Spurr a retiré le panneau mais l'a rapidement remplacé par un panneau similaire représentant cinq saucisses carrées. La police olympique n'a pas été amusée et lui a demandé de retirer cette pancarte, a également rapporté le New York Times.

Spurr n'est pas le seul à ressentir le mépris de la "police olympique".

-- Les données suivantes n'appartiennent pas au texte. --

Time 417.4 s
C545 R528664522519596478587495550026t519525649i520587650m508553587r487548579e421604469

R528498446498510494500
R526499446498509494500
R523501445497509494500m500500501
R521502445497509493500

Pour tenter d'empêcher quiconque n'est pas un sponsor officiel des Jeux de capitaliser sur les Jeux olympiques, les organisateurs des Jeux, le Comité d'organisation olympique de Londres et le Comité international des Jeux olympiques, se sont associés en 2006 avec le gouvernement travailliste de l'époque pour adopter un projet de loi parlementaire. , la loi de 2006 sur les Jeux olympiques et paralympiques de Londres, qui prévoit une amende potentielle de 20 000 £ pour quiconque tente de « parrainer » officieusement les Jeux olympiques.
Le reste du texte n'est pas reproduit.